Há mais de 40 anos, o ambientalista Nereu Rios dedica sua vida em tempo integral à coleta de sementes, geração de mudas e observação das árvores que perpetuam o ciclo da natureza. No entanto, nos últimos anos, essa rotina tem enfrentado desafios, pois Rios notou que a multiplicação de algumas espécies tornou-se mais difícil.
“No Mato Grosso do Sul, há uns dez anos tenho coletado amostras de pau-ferro [Libidibia ferrea] que dá a vagem, mas não dá a semente”, relata. Nascido em Dourados (MS) e atualmente residindo em Campo Grande (MS), Nereu divide seu tempo entre o viveiro onde trabalha e as viagens pelo Cerrado, observando de perto a diversidade resultante de seu esforço. Ele também percebe mudanças preocupantes no cenário ao seu redor.
“Passando por Olhos D´Água, próximo de Alexânia (GO), eu estava mostrando para o meu filho uns ipês-roxos [Handroanthus impetiginosus] que a gente coletava há uns oito anos e que agora estão morrendo, porque virou monocultura margeando a estrada e quando pulverizam o milharal sai matando tudo”, destaca.

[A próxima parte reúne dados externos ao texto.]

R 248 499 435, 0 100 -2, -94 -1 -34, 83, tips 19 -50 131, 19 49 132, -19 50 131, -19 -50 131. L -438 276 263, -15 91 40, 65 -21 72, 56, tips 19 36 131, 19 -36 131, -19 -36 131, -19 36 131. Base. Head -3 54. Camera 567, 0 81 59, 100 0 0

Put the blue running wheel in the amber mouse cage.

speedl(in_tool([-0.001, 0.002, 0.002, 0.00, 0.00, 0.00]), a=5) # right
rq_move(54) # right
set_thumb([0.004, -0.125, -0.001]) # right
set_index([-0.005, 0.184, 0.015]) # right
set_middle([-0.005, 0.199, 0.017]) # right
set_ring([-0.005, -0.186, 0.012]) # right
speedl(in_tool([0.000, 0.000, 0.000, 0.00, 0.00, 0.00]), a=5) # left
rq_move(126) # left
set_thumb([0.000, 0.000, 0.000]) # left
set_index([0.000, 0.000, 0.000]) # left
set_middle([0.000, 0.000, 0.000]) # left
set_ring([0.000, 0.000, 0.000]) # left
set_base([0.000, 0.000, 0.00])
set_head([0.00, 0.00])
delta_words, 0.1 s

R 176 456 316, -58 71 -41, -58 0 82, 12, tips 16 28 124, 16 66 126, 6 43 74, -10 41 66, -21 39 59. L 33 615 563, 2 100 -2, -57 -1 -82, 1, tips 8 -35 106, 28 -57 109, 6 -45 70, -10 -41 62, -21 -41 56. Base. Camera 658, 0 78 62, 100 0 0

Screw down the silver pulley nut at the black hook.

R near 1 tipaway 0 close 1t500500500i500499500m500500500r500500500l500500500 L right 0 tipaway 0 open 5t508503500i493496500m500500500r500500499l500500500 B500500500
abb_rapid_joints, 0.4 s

O pesquisador do Instituto de Pesquisa Ambiental da Amazônia (IPAM), André Andrade, explica que a produção de sementes exige muita energia da planta, obtida por meio da fotossíntese, que por sua vez necessita de água e luz solar. Com as mudanças climáticas, esse ciclo natural é perturbado. “Com a mudança climática, quando temos períodos de estiagem muito longos combinados com anos de El Niño, como no final de 2023, há muito sol, mas falta água. A planta para a fotossíntese que precisa, senão ela morre rápido, e assim não consegue produzir a energia para gerar sementes”, explica.
A Organização das Nações Unidas (ONU) também destacou a questão ao trazer como tema para o Dia Mundial do Meio Ambiente, em 5 de junho, o enfrentamento à desertificação e o desenvolvimento da resiliência à seca, alinhados com a Década da Restauração de Ecossistemas. A campanha centraliza a mensagem: “Não podemos retroceder no tempo, mas podemos restaurar florestas, restabelecer os recursos hídricos e trazer o solo de volta. Nós somos a geração que pode fazer as pazes com a terra”.
De acordo com o Programa das Nações Unidas para o Meio Ambiente (PNUMA), bilhões de hectares de terra estão degradados globalmente, causando desertificação e secas. Isso afeta metade da população mundial, especialmente comunidades rurais e pequenos agricultores, colocando em risco metade do Produto Interno Bruto (PIB) global e potencialmente gerando insegurança alimentar.
Andrade enfatiza a importância da restauração de ecossistemas como solução rápida e efetiva para equilibrar os ciclos da água e do carbono, prevenindo o agravamento das mudanças climáticas e suas consequências, como secas e chuvas extremas. “A restauração de grandes áreas é uma estratégia que podemos implementar agora, investindo pesadamente para que, em 20 ou 30 anos, possamos alcançar uma transição energética. Existe um limite para o carbono que as florestas podem armazenar, e a vegetação nativa desempenha um papel crucial nesse processo”, conclui.
Nereu Rios conhece o Cerrado desde jovem, crescendo no campo em uma família de moveleiros. Seu convívio com a terra o fez admirar mais as árvores floridas do que a madeira derrubada. Em sua “missão de vida”, como ele mesmo descreve, aprendeu que as escolhas individuais afetam o clima, a vegetação e até os insetos, que se tornam pragas em um ambiente desequilibrado.
“Sei que tem o bicho que come a seiva na vagem do pau-ferro e não deixa a semente se desenvolver, mas não é só ele o problema. O angelim-amargo [Andira anthelmia] faz uns quatro anos que eu não consigo coletar e tinha muito, assim como a guavira [Campomanesia adamantium], ano passado deu pouca. As coisas que produziam todos os anos, agora produzem ano sim, ano não, às vezes ficam dois ou três anos sem produzir”, explica.